Filenews 16 November 2025
Demand for olive oil is forecast to continue to rise, due in part to its low price, the Food and Agriculture Organization of the United Nations said on Friday, expecting a "possible" record level of trade during the current period, despite tariffs imposed by the US government.
After a period of drought that led to a decrease in supply and a sharp increase in price, at the beginning of 2024, production was restored and is expected to be stable for the 2025-26 season, at 3.4 million tons, according to the FAO.
The wholesale price in Spain, the world's largest producer (about 40% of the total) fell by almost half compared to the peak price reached in January 2024. In September, it had fallen by 13% below the average price of the last five years. The trend is similar in Greece.
In contrast, the price remains quite high in Italy, where the drought extended into the summer of 2024.
In terms of production, the abundant rains in Tunisia led to a record harvest of more than 400,000 tons, which means that this country could emerge as the world's second-largest producer for the 2025-26 season, with 13% of the total.

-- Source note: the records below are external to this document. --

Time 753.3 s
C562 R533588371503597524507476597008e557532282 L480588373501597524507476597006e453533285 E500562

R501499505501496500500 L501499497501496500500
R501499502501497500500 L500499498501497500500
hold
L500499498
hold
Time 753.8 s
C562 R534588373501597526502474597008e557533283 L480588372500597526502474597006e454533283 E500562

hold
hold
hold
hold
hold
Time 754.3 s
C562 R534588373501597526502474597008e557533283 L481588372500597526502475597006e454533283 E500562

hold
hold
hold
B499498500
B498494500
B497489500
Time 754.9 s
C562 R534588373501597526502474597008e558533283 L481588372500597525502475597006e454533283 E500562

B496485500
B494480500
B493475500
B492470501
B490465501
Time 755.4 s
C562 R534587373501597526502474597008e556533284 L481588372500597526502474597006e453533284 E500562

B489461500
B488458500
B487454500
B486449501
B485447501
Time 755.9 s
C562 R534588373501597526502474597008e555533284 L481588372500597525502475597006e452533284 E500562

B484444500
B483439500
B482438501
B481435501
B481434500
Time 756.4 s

Spain had good weather conditions at the beginning of the season, but in the summer it experienced drought and the volume of production is expected to be stable, while in Greece and Turkey the harvest is expected to be smaller compared to last year.
"Global consumption and trade are expected to continue to grow" although the former will not yet return to pre-2022 levels, the FAO estimates.
The EU will remain the largest exporter of olive oil "although the increased tariffs imposed by the US may lead to a decrease in volumes," the report added.
– In Cyprus, several olive mills buy oil at a wholesale price at prices between €4 and €5 per liter. Olive oil in bulk, in the retail market, by producers, is currently sold from €5 to €7 per liter.